The modern fuel injected system is far superior. I am a fan of tried trued systems like the Honda PGFI system. This was perfected on the track in the 80's then put into production. When I see all the struggles with KTM, #1 I am disappointed as I would love a reliable FI dualsport and #2 there is a lack of quality training and programs for technicians in today's apprenticeship system that usually means there is a lack of expertise in dealing with these systems at the dealer level when problems arise. I know I am up to my neck in this issue.
Businesses are leery of spending money on the training of mechanics as they tend to take the training and then leave their employer to chase dollars or start their own shop. The opposite was true during my three apprenticeships. So if one is to buy a problematic complex bike one needs to confirm there will be someone who is trained and experienced to keep the machine in service and on the road.
There are a few good guys around but they as I have stated before are far smarter than me and tend to stay out of these forums where it is very easy to upset people and alienate potential customers.
Any back yard KTM owner who wishes to conduct maintenance/rpairs should not forget the basics as well as the new tools of the trade which I find not many know how to properly employ in diagnostics.

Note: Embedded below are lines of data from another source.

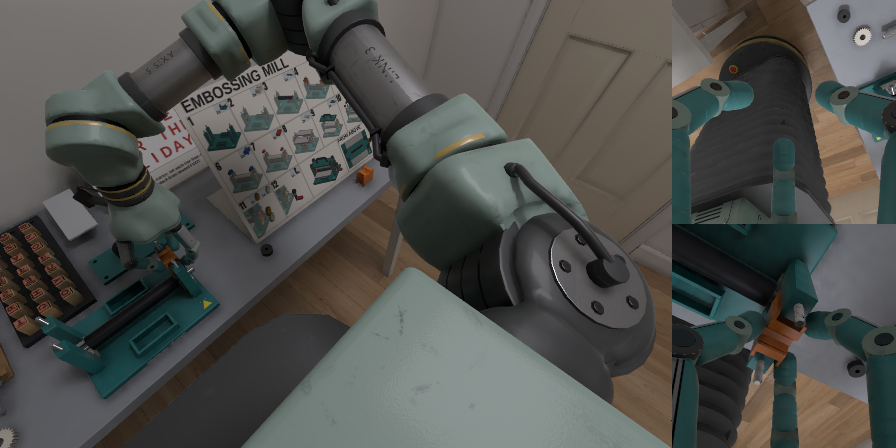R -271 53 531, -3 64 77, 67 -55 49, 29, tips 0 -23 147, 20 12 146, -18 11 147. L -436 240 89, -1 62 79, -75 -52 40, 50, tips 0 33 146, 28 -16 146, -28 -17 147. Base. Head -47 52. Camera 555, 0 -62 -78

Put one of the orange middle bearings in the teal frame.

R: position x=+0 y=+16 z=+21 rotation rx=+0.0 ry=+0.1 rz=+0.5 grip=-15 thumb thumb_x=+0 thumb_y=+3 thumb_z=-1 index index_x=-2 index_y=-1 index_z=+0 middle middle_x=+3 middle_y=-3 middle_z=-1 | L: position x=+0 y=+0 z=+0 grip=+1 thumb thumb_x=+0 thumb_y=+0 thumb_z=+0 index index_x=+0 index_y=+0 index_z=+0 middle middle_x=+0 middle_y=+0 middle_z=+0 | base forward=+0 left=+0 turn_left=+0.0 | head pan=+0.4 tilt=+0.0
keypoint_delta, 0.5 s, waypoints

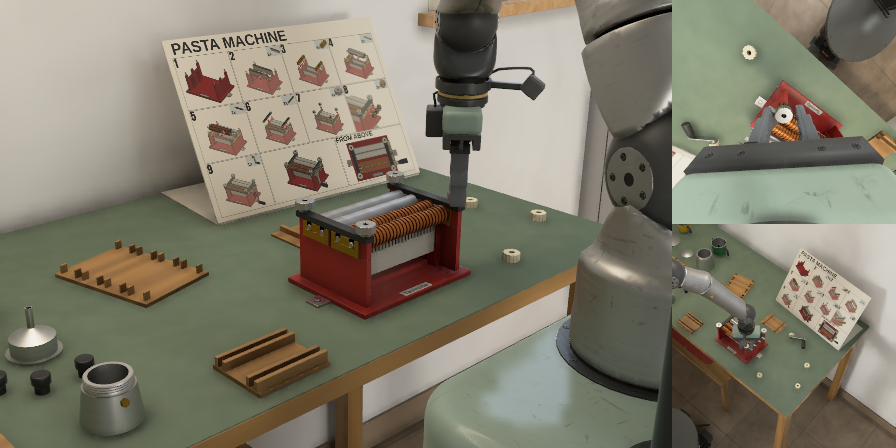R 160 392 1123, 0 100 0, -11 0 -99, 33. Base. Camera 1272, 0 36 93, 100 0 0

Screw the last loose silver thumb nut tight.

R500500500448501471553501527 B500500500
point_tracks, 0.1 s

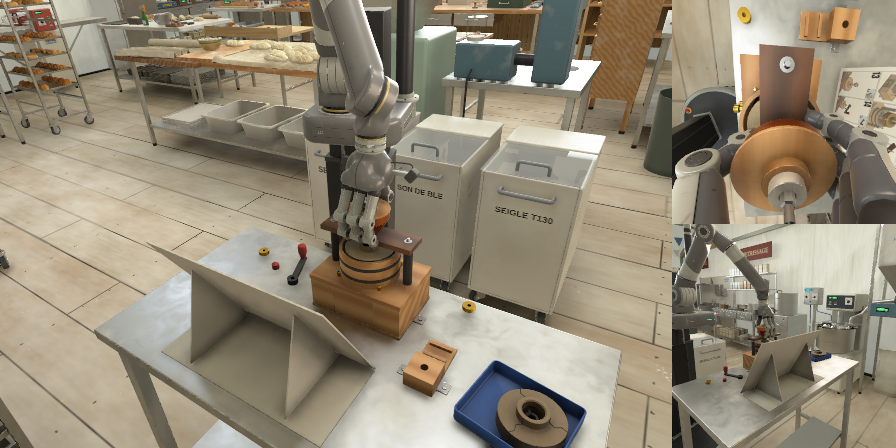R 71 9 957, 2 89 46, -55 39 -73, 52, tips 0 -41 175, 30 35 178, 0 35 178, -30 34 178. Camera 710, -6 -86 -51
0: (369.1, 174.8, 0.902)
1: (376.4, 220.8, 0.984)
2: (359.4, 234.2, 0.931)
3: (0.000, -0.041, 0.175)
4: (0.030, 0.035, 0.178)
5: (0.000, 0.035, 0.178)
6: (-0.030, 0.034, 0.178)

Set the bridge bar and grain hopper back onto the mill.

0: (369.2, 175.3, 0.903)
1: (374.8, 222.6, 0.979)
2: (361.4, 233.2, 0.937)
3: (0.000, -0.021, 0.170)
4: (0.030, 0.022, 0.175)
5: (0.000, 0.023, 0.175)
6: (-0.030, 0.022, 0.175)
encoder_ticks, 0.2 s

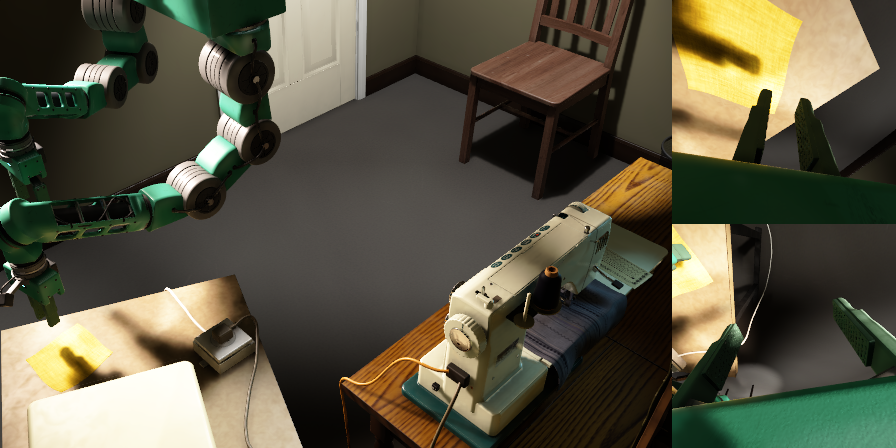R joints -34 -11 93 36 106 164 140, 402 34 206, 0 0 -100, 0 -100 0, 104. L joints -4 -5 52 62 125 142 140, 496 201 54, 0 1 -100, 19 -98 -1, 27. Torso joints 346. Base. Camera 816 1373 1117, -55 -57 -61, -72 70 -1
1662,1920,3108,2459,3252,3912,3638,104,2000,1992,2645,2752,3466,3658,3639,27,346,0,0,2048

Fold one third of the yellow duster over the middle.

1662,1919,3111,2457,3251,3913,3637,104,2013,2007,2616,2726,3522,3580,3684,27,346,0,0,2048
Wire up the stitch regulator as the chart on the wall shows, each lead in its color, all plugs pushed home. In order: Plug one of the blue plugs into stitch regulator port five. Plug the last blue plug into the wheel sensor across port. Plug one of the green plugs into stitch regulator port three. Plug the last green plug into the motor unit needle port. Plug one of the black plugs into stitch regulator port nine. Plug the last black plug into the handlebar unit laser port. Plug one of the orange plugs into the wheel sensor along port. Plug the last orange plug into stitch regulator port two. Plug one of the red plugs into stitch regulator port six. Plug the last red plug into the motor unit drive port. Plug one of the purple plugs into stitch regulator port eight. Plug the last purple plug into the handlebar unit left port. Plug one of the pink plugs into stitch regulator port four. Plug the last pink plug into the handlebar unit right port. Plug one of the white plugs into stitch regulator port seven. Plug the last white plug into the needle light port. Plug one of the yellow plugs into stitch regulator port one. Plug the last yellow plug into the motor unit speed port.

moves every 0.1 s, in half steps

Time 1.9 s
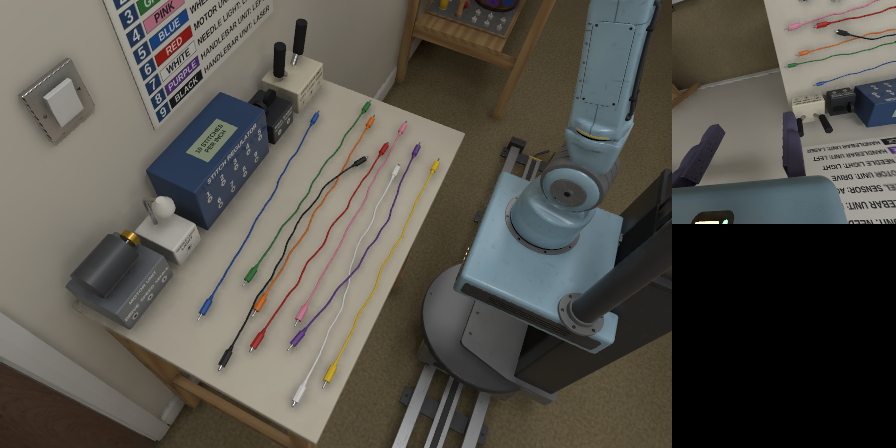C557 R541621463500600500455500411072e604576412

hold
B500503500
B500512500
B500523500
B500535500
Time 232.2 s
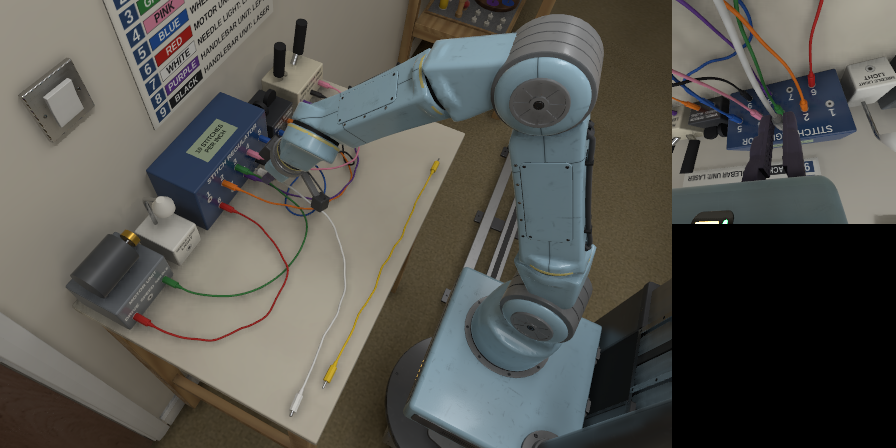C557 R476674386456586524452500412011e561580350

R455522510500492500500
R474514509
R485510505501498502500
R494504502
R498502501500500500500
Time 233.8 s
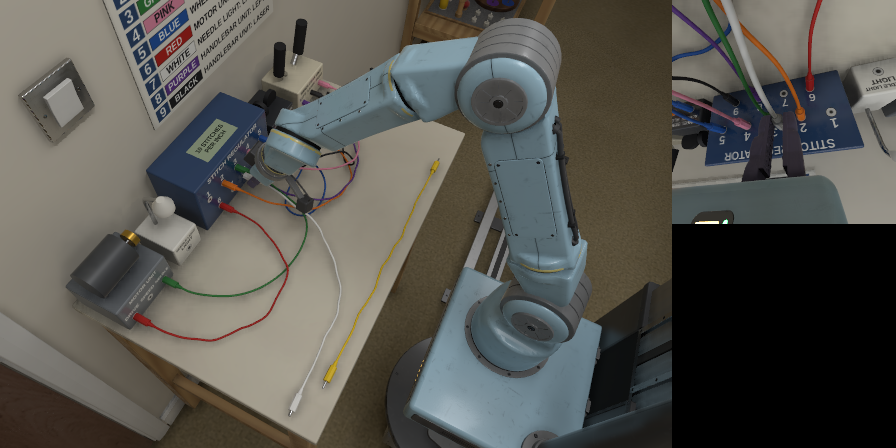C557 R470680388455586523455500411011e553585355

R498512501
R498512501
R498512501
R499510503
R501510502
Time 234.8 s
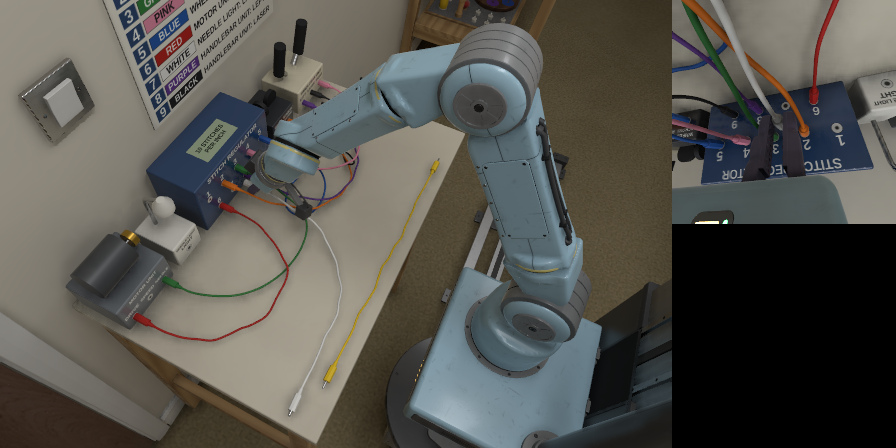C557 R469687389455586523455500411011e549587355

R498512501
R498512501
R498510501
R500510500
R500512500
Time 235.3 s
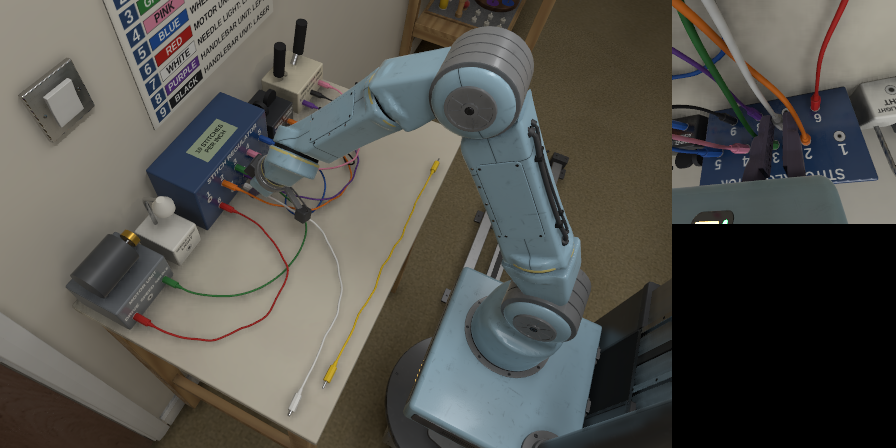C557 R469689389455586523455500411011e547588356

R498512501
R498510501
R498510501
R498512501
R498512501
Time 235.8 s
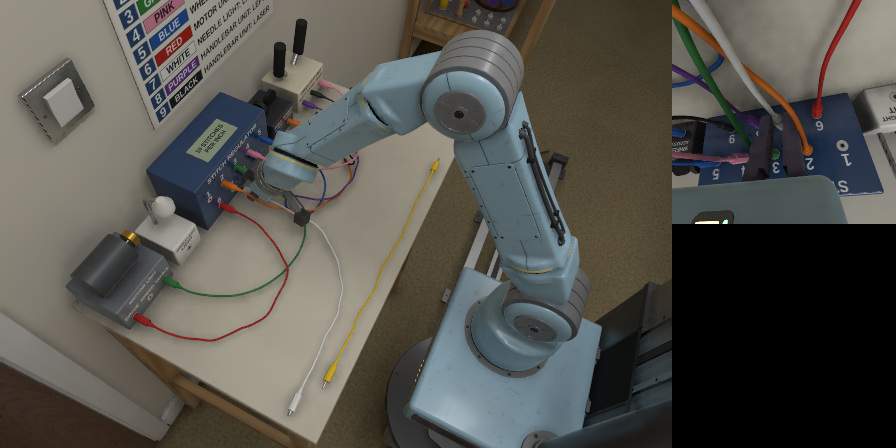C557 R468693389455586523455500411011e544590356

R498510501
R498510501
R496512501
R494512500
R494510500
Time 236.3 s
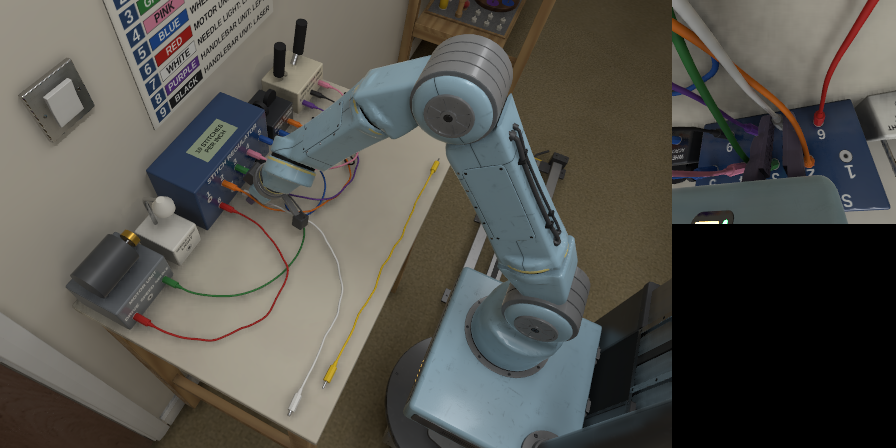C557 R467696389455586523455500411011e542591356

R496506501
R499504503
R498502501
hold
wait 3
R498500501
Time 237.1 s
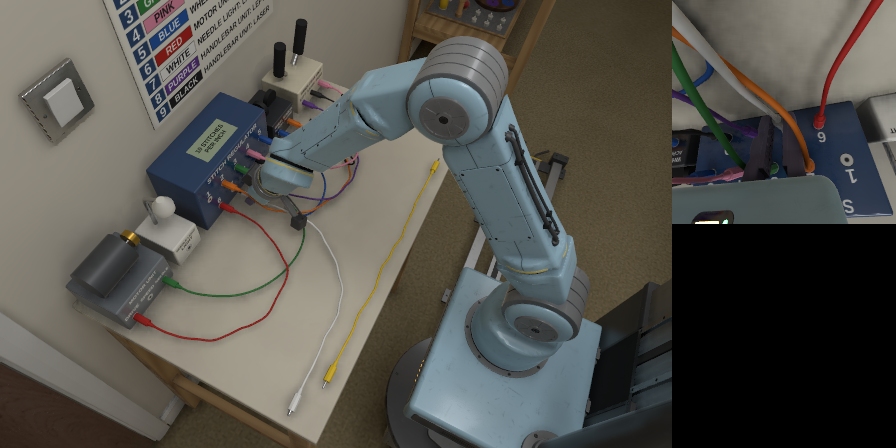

I rode 15000 km on the CB500X and it did not skip a beat so there are motorcycles with good solid systems and when I find one that matches the KLR reliability/off road capability I will buy it. I am not technologically averse and as stated previously every morning I put on coveralls and pick up work orders that state all kinds of maladies so when I come home I really do not want to have to fuss with problematic "garage queens"
My guess is fuel starvation - I have a 2012, this summer got stranded in 70 mile due to clogged fuel pick-up strainer. I cleaned pic-up, replaced/relocated the fuel filter to outside the tank, replaced fuel pump w CA cycleworks pump. Bike ran fine for a week then had same starvation issues again - now it was the tiny top hat filter in the injector now that was clogged. I chucked top hat filter in garbage and back pressure cleaned out the injector (as per RTW Noahs youtube video via ADVrider) and has been running like a champ ever since. I also have order a tea bag filter from Pro-fil in Aus to replace pick up strainer.
I have never used a oscilloscope to troubleshoot a fuel pump. How will a electrically sound pump with mechanical issues (worn impellers, weak relief, clogged suction screen etc?) show a different wave form? This is what I was thinking with the amp draw question.
Could it be the that the THAD and APAD reference values given for the 690R in post KTM 690 EFI 2008 - 2013 : Idiots Guide are incorrect? Even the 08-10 690E values given there are inconsistent with the 2009 repair manual, which seems to state same values for all 2009 690s models (E & R):
1: Throttle Position Sensor closed: 0.5-0.54V
2: TPS open: 0.7-0.74V
3: Throttle Grip Sensor OPEN: 0.7-0.74V
There is no mention of closing the butterfly valve manually for the TGS reading, as specified "Throttle grip sensor CLOSED 0.70-0.74v APAD" in the Idiots Guide. This would explain your error codes and poor running engine, as sensor readings are outside of ECU expected ranges.
That being said, I am facing similar issues and have not managed to sort them yet...
If you fixed the issue, I'd be curious about the solution since it seems we have taken the same troubleshooting steps this far.